The ERP results showed that the mean N2 amplitudes increased significantly post-mindfulness training while being significantly greater than the N2 amplitudes in the post-test of the control group as well. The current study remains consistent with previous findings that mindfulness training induced higher N2 amplitudes (Atchley et al. 2016; Zhang et al. 2019). The greater N2 would imply greater awareness and focus devoted to the current task. The enhancement of N2 would also indicate attention monitoring, response inhibition and attentional control indicated by the increased N2 amplitudes (Andreu et al. 2019; Cahn and Polich 2006; Dickter and Bartholow 2010; Folstein & Van, 2008; Posner et al. 2015; Sabri et al. 2006).

The ERP results also showed that P3 amplitudes in No-go trials were significantly greater than that of Go trials regardless of group and time, which might indicate that participants recruited more attentional resources to the no-go trials. Moreover, the P3 amplitudes were significantly greater after the mindfulness training, while being significantly greater than that of the control group in the post-test. Similar to the increased N2, the increase in P3 would indicate a more conscious awareness as well as attention to the task at hand. Moreover, the increase in P3 also indicates an increased detection of inhibition (Owens et al. 2021). The findings on P3 were consistent with the previous studies that indicated these amplitudes were associated with attentional stability (Lee et al. 2014), implying that P3 may be the neural correlate of attention allocation, and enhanced P3 amplitudes were likely to reflect attentional resource distribution to incoming stimuli. The findings are aligned with a previous study that reported that MW decreased P3 (Dias da Silva et al. 2022) and mindfulness increased P3 (Bailey et al. 2019).

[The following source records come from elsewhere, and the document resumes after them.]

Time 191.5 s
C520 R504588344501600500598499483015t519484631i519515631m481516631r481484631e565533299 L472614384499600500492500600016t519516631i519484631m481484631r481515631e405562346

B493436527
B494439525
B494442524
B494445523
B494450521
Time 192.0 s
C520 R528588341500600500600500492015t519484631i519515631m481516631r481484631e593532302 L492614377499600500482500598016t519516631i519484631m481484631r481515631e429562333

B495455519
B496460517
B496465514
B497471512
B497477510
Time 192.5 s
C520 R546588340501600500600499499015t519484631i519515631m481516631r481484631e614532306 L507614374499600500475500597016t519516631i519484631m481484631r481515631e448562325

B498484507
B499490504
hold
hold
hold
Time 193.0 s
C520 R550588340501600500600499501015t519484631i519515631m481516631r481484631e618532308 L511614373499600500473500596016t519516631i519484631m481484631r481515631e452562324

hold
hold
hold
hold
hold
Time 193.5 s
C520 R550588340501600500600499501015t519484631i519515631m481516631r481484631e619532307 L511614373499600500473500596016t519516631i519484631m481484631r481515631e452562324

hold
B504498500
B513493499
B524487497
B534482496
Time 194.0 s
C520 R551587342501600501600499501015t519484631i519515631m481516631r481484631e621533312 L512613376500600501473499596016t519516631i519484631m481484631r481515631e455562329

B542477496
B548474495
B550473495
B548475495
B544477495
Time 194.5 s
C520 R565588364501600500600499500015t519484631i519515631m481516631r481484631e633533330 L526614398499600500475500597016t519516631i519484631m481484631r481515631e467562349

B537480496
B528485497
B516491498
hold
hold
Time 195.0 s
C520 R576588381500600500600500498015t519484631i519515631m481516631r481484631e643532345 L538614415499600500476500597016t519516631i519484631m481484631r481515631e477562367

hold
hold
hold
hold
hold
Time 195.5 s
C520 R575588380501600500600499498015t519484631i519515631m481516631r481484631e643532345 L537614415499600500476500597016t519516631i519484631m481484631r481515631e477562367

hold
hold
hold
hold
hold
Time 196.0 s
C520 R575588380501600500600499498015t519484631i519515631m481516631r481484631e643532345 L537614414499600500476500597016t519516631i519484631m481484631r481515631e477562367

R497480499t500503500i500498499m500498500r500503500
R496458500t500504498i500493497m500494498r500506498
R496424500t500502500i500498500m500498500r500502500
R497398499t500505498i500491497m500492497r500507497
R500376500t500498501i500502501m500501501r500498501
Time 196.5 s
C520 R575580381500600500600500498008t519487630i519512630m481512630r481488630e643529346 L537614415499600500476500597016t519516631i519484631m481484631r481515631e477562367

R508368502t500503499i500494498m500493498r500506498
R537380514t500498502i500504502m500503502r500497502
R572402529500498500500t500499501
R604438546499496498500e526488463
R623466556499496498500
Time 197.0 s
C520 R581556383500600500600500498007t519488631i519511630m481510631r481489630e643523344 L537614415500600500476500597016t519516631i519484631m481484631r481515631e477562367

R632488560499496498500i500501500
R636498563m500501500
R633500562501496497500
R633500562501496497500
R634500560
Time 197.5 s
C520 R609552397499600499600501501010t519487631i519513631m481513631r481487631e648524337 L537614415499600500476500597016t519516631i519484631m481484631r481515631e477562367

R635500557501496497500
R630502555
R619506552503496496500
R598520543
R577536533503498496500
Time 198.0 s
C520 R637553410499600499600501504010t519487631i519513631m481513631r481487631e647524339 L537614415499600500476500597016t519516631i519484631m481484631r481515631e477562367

In sum, the current study provides additional supporting evidence for previous research on the advantageous influence of mindfulness training on attention allocation and mind wandering. Mindfulness effectively improved self-reported mindfulness and lowered self-reported anxiety. Moreover, the increased N2 and P3 amplitudes after mindfulness training indicate lowered MW, and improved sustained attention and awareness.

Some limitations of this study should be acknowledged. First, it lacked an active control group. The study provided new insights into the effectiveness of mindfulness intervention on MW but provide no evidence of the differences between mindfulness and other interventions. Therefore, the results of the current study should be viewed within the context of mindfulness, and no other clinical fields since no comparisons were made. Future studies should include an active control group for results that could be applied more generally. Second, mindfulness training was conducted during the month in which final exams were held, and participants may have had more intense and constant anxiety than usual because of the stress from the final exams. This may have affected the participants’ sustained attention. Third, the stimuli and the response keys are both numbers, which may have affected participants’ task performance, since the participants might have reacted faster when the response keys and stimuli shown are the same. Future studies should use different types of stimuli and response keys.

Conclusion

This study showed that mindfulness had a positive effect on improving sustained attention, which was supported by decreased MW and increased N2 and P3 amplitudes. This study extended the previous studies by using a modified SART and examining the neural correlates that can inform the mechanism of the influence of mindfulness on MW and sustained attention.